We find that DNA methylation in neonatal blood is associated with birthweight, with a difference in birthweight ranging from -183 to 178 grams per 10% increase in methylation

Citation:
Küpers LK, Monnereau C, Sharp GC, Yousefi P, Salas LA, Ghantous A, ..., Huang RC, et al. Meta-analysis of epigenome-wide association studies in neonates reveals widespread differential DNA methylation associated with birthweight. Nature Communications. 2019;10(1):1893

Abstract:
Birthweight is associated with health outcomes across the life course, DNA methylation may be an underlying mechanism.
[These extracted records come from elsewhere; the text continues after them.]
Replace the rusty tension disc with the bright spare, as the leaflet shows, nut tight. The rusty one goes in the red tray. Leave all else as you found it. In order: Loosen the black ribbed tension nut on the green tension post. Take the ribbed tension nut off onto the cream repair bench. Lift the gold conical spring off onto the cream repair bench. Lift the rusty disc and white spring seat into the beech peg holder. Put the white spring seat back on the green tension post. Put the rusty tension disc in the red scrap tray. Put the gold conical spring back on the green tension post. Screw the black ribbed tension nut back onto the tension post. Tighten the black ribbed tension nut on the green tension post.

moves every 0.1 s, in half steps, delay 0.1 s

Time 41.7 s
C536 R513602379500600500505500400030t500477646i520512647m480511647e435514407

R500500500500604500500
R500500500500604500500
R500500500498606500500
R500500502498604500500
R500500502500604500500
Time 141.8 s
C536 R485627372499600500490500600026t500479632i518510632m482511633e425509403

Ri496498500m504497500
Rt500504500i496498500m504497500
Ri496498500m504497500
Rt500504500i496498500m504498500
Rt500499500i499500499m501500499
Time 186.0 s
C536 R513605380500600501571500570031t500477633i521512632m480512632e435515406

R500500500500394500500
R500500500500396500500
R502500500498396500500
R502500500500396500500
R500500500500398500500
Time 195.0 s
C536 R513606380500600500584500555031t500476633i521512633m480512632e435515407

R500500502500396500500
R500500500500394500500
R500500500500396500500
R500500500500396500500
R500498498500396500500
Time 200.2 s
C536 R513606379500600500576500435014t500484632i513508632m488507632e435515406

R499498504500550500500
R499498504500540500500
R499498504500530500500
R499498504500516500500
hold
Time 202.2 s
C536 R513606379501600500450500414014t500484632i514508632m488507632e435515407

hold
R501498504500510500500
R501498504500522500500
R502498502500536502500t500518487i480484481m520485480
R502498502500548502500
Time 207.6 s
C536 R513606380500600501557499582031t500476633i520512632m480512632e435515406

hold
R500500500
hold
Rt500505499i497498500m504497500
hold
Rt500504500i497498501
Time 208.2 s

In this meta-analysis of epigenome-wide association studies of 8,825 neonates from 24 birth cohorts in the Pregnancy And Childhood Epigenetics Consortium, we find that DNA methylation in neonatal blood is associated with birthweight at 914 sites, with a difference in birthweight ranging from -183 to 178 grams per 10% increase in methylation (PBonferroni < 1.06 x 10-7). In additional analyses in 7,278 participants, <1.3% of birthweight-associated differential methylation is also observed in childhood and adolescence, but not adulthood. Birthweight-related CpGs overlap with some Bonferroni-significant CpGs that were previously reported to be related to maternal smoking (55/914, p = 6.12 x 10-74) and BMI in pregnancy (3/914, p = 1.13x10-3), but not with those related to folate levels in pregnancy. Whether the associations that we observe are causal or explained by confounding or fetal growth influencing DNA methylation (i.e. reverse causality) requires further research.